Blog Action Day 2008 - Poverty

blogactionday1.jpg It's Blog Action Day 2008 and as I said a month ago, we're talking poverty today!


Specifically women in poverty. Why a focus on women? Here's why:


  • Seven out of 10 of the world's hungry are women and girls, according to the UN World Food Program.
  • Of the 37 million people living below the poverty line in the US, 21 million are women, according to US Census Bureau figures from 2006.
  • More than two-thirds of the world's unpaid work is done by women -- the equivalent of $11 trillion or almost 50% of world GDP, according to a global UNDP study from 1995. The informal slogan of the Decade of Women was "women do two-thirds of the world's
  • Women in the US earned only 77 cents for every $1 earned by a man in 2005, according to the Institute for Women's Policy Research. In the developing world, the ratio is just 73 cents, according to World Bank estimates. For women of colour, the gap is even worse -- African American women earn 63 cents and Latinas 53 cents.
  • Two-thirds of children denied primary education are girls and 75% of the world's 876 million illiterate adults are women, reports the Millennium Campaign in 2007.
  • The UN Office of the Special Adviser on Gender Issues and Advancement of Women reported in 2001 that eliminating gender inequality in the labour market in Latin America would both increase women's wages by about 50% and increase national output by 5%.

-- womenfightpoverty.org


Education is the key to fighting poverty here in Chicago, the United States and around the globe. We could take the old adage and say that if you give a girl a loaf of bread her family eats for the day, but teach the girl to read you feed a family for life. Many organizations are working on educating girls around the world, including the World Wildlife Federation. Yeah, the panda people!
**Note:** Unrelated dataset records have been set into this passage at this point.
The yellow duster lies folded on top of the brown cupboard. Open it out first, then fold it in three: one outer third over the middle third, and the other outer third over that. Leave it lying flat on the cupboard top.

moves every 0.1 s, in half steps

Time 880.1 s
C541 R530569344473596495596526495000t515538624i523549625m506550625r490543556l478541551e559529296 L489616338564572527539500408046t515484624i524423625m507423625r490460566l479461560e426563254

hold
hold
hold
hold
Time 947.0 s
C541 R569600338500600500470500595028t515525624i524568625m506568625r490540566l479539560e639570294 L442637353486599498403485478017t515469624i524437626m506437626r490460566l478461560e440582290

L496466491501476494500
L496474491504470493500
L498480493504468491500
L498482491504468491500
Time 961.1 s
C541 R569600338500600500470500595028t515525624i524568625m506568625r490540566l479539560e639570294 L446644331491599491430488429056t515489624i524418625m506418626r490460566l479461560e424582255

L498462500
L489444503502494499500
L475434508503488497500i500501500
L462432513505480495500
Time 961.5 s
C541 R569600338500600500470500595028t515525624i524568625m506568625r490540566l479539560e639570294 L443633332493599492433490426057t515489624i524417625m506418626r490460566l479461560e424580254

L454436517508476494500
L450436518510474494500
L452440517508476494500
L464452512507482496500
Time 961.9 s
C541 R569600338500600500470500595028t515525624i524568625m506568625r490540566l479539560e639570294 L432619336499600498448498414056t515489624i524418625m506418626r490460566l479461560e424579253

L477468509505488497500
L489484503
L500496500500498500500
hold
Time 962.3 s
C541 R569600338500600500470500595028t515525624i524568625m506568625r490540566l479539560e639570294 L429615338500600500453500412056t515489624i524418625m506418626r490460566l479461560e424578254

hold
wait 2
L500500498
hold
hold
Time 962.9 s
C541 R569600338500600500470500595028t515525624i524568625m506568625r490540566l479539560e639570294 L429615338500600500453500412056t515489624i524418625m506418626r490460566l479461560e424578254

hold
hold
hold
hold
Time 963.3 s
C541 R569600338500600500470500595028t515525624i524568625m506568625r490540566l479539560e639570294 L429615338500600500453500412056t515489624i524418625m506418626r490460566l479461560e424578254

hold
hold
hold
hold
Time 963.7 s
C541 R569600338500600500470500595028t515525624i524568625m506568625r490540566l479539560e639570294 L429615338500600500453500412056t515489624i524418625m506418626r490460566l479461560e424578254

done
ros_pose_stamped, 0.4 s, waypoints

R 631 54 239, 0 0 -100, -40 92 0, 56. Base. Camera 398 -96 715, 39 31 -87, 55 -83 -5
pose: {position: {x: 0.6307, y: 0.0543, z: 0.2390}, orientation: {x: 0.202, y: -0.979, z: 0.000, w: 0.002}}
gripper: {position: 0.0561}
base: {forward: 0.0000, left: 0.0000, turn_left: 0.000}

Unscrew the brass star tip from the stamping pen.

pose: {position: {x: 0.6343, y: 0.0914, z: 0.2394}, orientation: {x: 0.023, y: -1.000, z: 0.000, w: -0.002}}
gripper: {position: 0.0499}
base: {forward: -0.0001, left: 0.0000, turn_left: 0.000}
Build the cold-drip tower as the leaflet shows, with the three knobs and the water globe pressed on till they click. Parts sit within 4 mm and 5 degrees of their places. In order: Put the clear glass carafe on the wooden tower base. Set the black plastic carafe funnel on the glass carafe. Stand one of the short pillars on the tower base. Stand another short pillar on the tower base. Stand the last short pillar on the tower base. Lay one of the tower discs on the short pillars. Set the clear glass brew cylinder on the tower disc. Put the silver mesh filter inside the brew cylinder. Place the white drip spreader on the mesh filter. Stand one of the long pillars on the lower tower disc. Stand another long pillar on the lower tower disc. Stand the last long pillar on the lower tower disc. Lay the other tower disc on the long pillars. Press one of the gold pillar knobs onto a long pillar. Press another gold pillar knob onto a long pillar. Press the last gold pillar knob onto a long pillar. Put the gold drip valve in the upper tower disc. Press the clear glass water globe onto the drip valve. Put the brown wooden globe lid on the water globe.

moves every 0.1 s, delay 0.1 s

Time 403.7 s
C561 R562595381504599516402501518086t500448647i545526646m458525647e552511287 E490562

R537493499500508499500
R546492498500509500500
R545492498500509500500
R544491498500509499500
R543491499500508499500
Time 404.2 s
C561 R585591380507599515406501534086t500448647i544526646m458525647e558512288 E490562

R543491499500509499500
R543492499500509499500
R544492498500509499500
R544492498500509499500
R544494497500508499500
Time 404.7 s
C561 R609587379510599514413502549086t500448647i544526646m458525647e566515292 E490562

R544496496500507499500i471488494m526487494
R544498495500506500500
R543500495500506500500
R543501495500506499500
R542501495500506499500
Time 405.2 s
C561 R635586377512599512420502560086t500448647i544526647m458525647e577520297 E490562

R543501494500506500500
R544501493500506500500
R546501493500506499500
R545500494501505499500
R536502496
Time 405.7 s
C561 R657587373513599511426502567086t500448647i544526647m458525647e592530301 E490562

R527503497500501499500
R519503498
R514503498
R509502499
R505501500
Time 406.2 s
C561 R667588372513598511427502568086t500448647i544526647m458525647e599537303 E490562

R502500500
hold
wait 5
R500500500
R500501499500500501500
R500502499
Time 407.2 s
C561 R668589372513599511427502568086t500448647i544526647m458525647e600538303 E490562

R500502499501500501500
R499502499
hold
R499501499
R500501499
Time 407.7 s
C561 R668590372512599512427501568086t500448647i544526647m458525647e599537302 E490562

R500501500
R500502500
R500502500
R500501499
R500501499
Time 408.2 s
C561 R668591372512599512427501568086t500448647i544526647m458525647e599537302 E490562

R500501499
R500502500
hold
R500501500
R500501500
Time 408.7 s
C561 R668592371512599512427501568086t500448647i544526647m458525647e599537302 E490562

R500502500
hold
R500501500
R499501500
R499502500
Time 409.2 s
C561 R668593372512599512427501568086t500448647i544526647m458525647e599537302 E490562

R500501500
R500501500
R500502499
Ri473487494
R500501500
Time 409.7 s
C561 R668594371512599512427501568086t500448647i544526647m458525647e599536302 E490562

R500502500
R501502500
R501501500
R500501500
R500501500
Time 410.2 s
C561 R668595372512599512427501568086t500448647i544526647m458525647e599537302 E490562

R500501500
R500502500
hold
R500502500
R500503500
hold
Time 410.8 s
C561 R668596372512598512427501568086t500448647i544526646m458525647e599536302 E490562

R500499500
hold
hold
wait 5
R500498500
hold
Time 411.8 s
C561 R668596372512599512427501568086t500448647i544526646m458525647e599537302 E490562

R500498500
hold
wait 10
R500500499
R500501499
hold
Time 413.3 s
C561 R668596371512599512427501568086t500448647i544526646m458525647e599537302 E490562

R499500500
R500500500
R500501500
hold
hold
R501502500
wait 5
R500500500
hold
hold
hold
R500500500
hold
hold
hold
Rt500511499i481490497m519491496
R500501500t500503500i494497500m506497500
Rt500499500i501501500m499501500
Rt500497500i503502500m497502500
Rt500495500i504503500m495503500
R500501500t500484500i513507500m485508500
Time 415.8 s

And we can't keep looking across the oceans to battle poverty either. It's right here in our country, on our block: according to the Pew Hispanic Center (PDF), "Hispanic women are twice as likely as non-Hispanic women to live in poverty; 20 percent of Hispanic women are poor compared with 11 percent of non-Hispanic women."


There are plenty of organizations we can get involved with or send money to in order to combat poverty. It won't be easy, but together we can do it.